I’ve been in the business coaching business for a few decades, but only recently got into the research business. Management ideas are good ideas, but they are just that. If you want to prove what actually drives financial results — and if you care about improving the lives of employees who drive those results — you need applied research.

My friends at Harvard Business School had been telling me this for a while, so I convinced them to help me test the validity of a management approach we call Economic commitment. It’s about partnering with employees to serve customers profitably. We have precisely defined what we mean by Economic Commitment, codifying it into five managerial practices. Three years after the research began, we have shared the first convincing results in these pages (more details are provided in the book I wrote with John Case–Payroll Partners).

While I’m a die-hard fan of this approach (and growing fanatic as research continues to strengthen the correlation between economic engagement and profitable growth), I like to remain agnostic about improvement processes. There are a lot of ideas out there, and there’s a lot to admire about them. Agile comes to mind first.

Praised by thought leaders in management and executives of large companies, it is a very effective set of tools for product design that is applied to all kinds of work fields. Agile forgoes traditional step-by-step planning and breaks work down into small two-week “sprints,” where self-managed teams focus on something they can easily tackle with what they have on hand. Multiple groups perform multiple tasks simultaneously, allowing rapid testing of prototypes with customers.

Back when I was a coach, before anyone outside of the software industry had heard of agile, I worked with Capital One, a slightly larger client than most small and medium-sized businesses. private that I usually coached.

We were helping director Dan Mortenson transform the company’s back-office unit, known as Production Services, which was considered a cost center. Dan thought the unit could serve customers more effectively if people in his organization started thinking and acting like it was a profit center. “If Production Services is going to be a business,” Mortenson said, “then the people who work there need to learn to think like businessmen.”

He and John Mavers, the head of human resources, dubbed the change in mindset: PDG, for “Committed Engaged Owners”. For all intents and purposes, he was nimble. The work of the unit was divided into several value-added operations. They consulted with their internal customers to determine which items were most valued, and they established “virtual contracts” with each of those customers. Then the teams started thinking about ways to improve key elements, testing and implementing their new ideas on the fly.

Just like the agile teams, they also rigorously tracked their results. And they shared their ideas and achievements through articles posted on the company intranet. In 18 months, production service costs fell by $5.6 million, and employees and customers were happier than ever.

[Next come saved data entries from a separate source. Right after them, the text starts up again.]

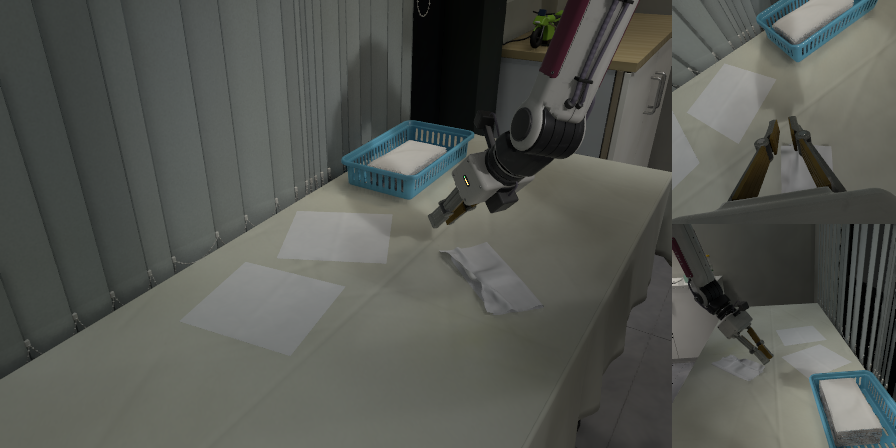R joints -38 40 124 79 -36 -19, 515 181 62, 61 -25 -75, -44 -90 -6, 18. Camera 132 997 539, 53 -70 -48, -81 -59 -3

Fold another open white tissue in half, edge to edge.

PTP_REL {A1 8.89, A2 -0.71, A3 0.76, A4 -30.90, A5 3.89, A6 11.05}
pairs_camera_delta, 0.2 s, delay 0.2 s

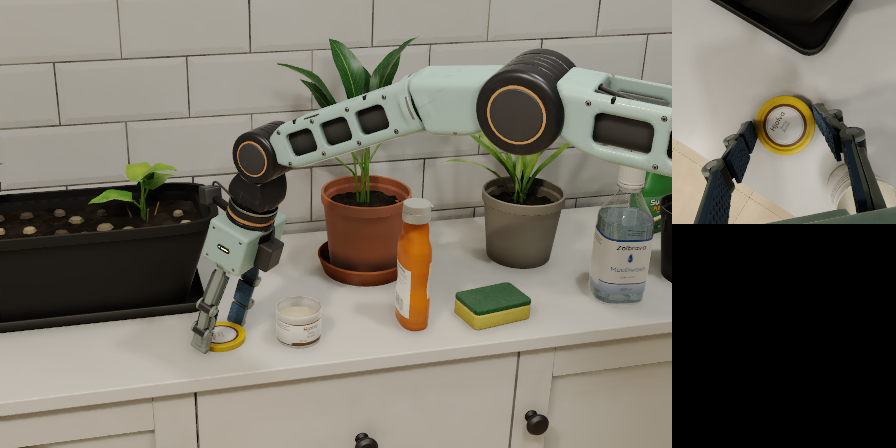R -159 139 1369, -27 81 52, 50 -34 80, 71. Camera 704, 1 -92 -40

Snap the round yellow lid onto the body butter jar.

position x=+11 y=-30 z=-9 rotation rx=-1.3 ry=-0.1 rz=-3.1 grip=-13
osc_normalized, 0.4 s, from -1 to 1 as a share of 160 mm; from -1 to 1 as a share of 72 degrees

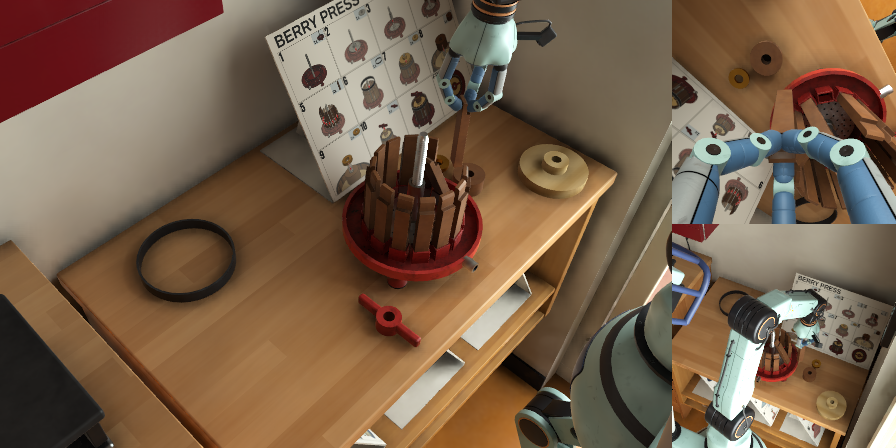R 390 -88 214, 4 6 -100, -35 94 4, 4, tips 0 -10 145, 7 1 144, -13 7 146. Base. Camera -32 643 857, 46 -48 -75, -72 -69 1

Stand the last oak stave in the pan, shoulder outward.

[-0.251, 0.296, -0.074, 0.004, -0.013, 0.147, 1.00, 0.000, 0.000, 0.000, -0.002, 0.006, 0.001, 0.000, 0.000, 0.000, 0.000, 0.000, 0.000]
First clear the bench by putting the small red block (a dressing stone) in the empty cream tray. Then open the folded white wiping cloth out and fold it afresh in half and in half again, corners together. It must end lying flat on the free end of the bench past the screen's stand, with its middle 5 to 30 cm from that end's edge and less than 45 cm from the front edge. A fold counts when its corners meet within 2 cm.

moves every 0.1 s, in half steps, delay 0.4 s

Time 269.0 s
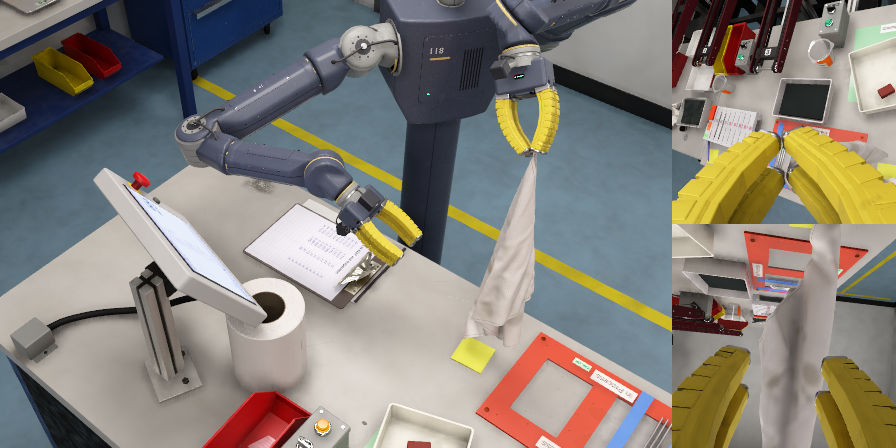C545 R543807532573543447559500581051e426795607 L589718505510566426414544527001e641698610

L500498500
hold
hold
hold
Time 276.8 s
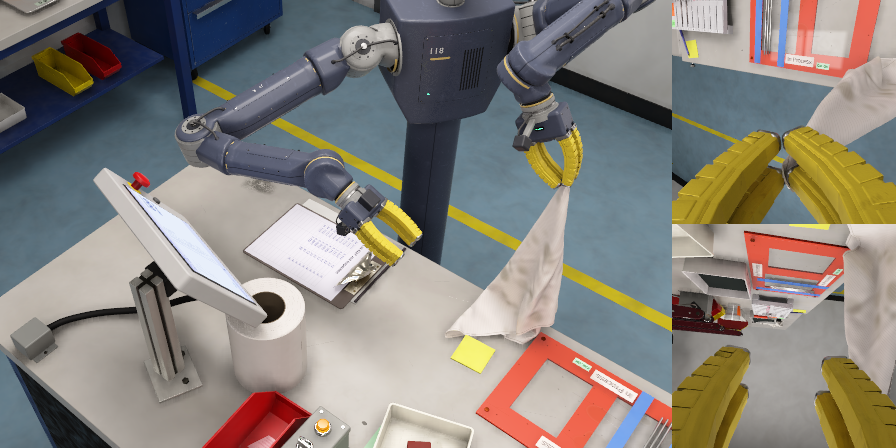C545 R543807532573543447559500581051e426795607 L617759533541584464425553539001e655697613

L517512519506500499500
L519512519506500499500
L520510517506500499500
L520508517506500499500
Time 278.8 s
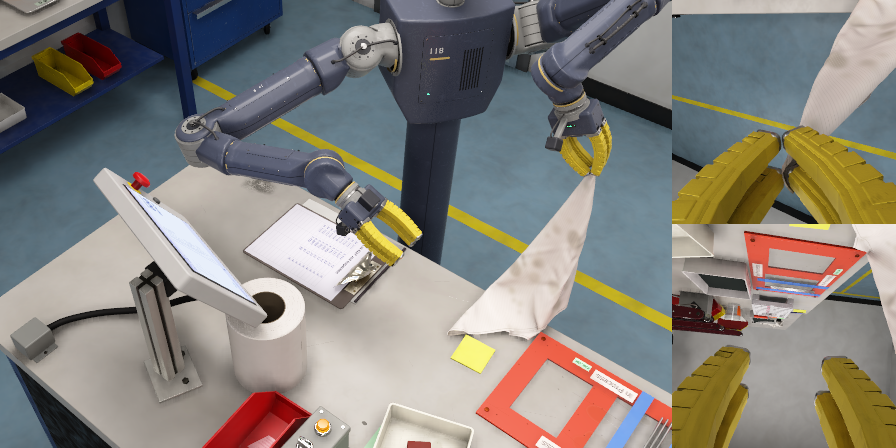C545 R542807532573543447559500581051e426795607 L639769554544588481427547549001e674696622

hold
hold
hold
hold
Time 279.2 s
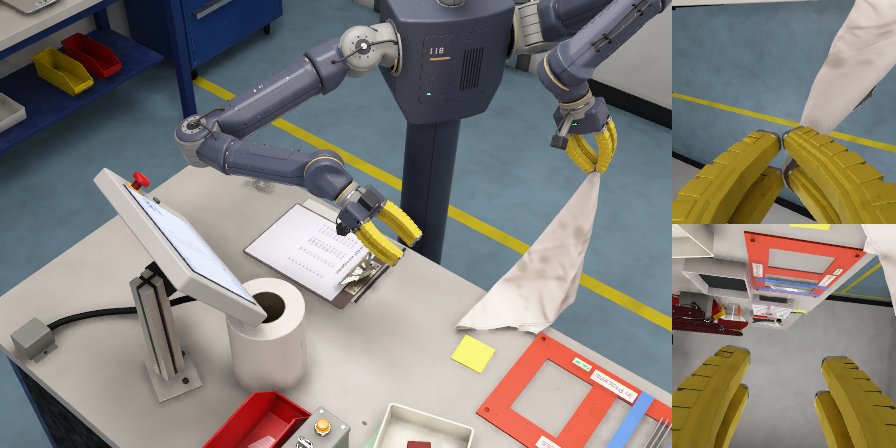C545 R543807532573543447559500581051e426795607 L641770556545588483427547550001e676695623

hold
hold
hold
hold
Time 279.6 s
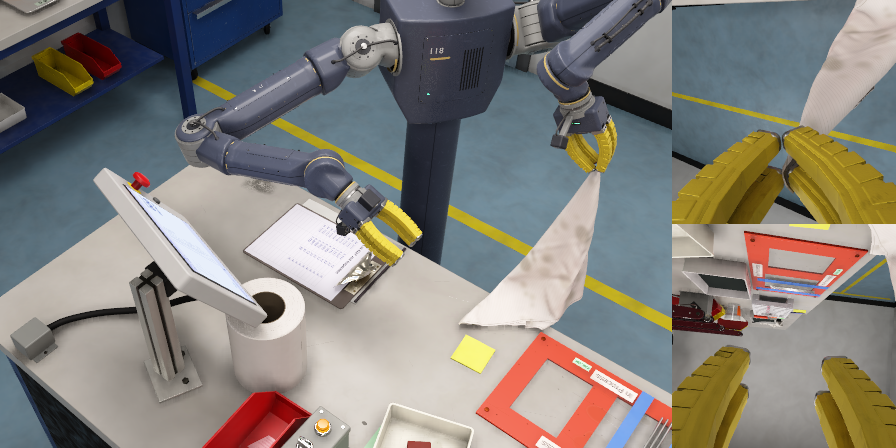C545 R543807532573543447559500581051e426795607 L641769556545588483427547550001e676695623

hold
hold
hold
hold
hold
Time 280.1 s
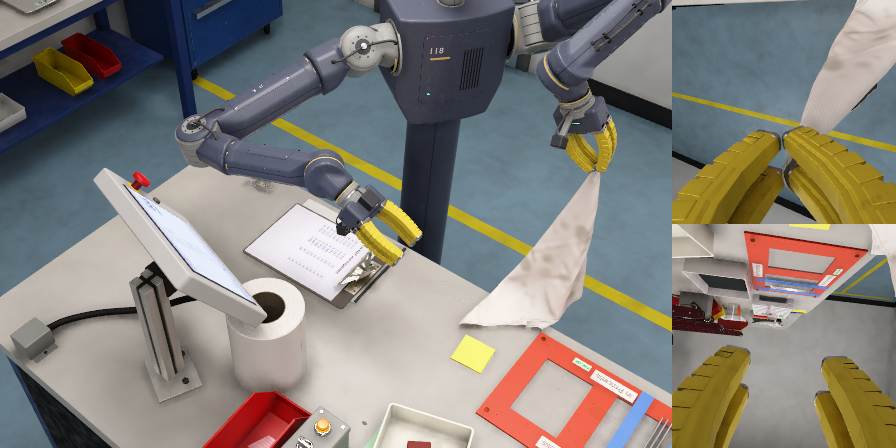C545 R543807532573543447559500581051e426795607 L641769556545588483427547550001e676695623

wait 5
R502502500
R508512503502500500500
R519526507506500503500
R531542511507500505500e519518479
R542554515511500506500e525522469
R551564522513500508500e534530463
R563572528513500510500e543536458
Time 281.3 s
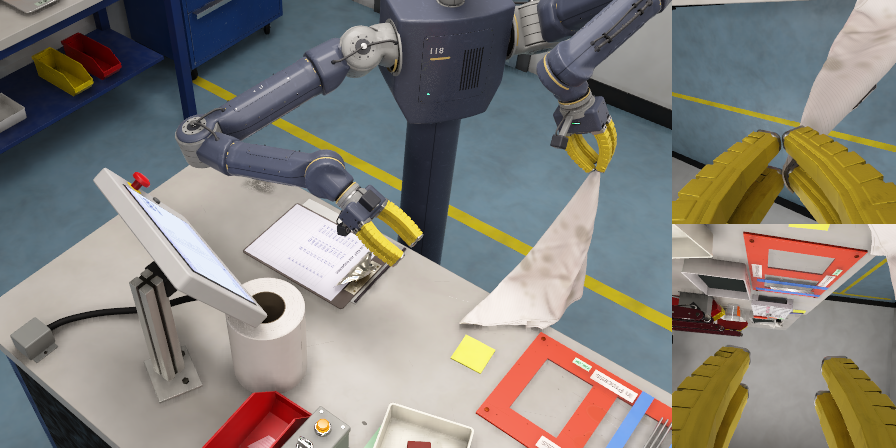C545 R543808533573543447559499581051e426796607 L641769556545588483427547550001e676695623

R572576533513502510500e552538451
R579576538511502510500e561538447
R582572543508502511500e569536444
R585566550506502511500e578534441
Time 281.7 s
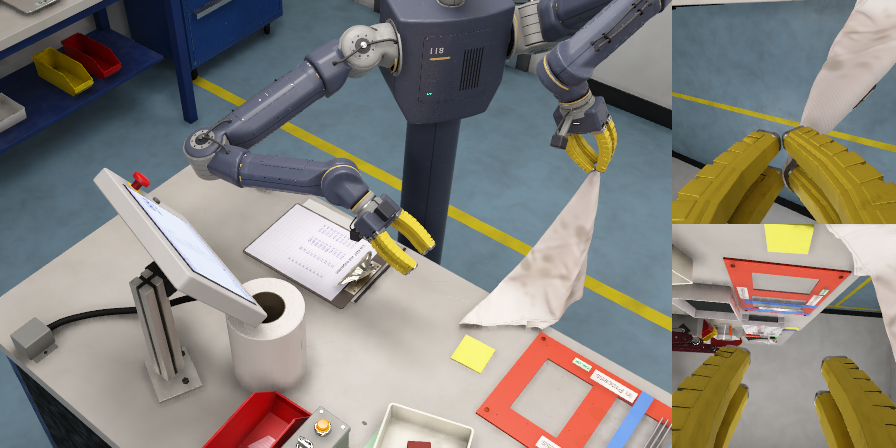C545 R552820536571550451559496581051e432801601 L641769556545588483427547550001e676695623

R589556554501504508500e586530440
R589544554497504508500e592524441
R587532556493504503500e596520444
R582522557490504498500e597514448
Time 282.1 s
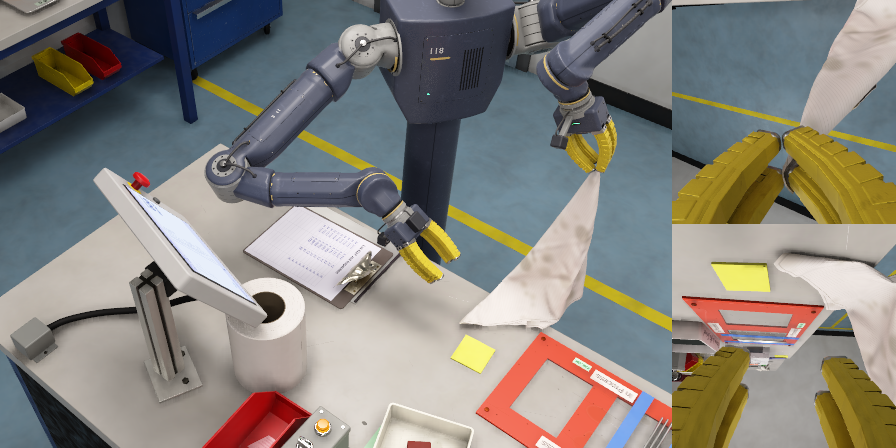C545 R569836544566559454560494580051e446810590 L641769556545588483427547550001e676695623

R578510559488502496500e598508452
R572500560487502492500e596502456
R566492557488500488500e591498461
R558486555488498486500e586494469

Herein lies the best news about agility. If you run a small business or startup and can’t afford the extensive training of a Fortune-500, you don’t need to become a bona fide practitioner to reap the benefits of agile principles. In fact, you’ll find that there’s nothing magic about the agile perse – it’s just based on management principles that tend to work no matter what you call them. In many ways, agile is simply transparent team management.

In many ways, it’s economic engagement.

Both are based on autonomy; individual employees are empowered to think and act like owners. Teams are self-governed through accountability and transparency, and they are responsible for brainstorming and implementing innovations. Their goal is to serve customers better. Winning is defined objectively and progress towards goals is visibly tracked. Everyone understands how their role relates to the overall performance of the team. All of this has made Dan’s Capital One unit and agile teams around the world happier and healthier partners in the business. I’ve seen him do the same in engineering firms, landscaping companies, health service organizations, and more.

There is only one real difference, and it is significant.

Economic engagement is based on economic compensation, one of its five key practices. This means that the additional economic value created by teams must be shared with those team members. This means employees are seen as trusted partners rather than employees, and everyone has the opportunity to learn more about the company, contribute to its success, and share in the wealth they help create.

If people know their work performance is tied to an incentive like a quarterly bonus, they’ll likely develop new ways to deliver better results. They will naturally innovate to become more efficient, finding ways to complete work faster or improve quality without sacrificing cost. They will seek new approaches to better serve customers. In short, engaged employees live in a world of cause and effect. They understand how their actions contribute to the success of the whole company. Incentive plans, by definition, are meant to influence people’s behavior at work, day in and day out.

It’s not just good juju, it’s smart business. Otherwise, how can you really expect your employees to think like owners? Economic engagement doesn’t just show employees how to improve the business, it regularly reminds them why they are doing it.

There’s a reason Agile spread like wildfire when it hit the scene, and why we’re still talking about it. Because it works. Software turns out to be better and cheaper, developers seem to like focused work, and customers are more engaged. When other departments noticed how unified agile development teams were, they started adopting these ways of working for everything from budgeting to marketing to recruiting. And even if you can’t host massive training programs or embrace all of the technology and terminology agile offerings, you can still jump on that train. Just be sure to take your employees with you on the trip.

The opinions expressed here by Inc.com columnists are their own, not those of Inc.com.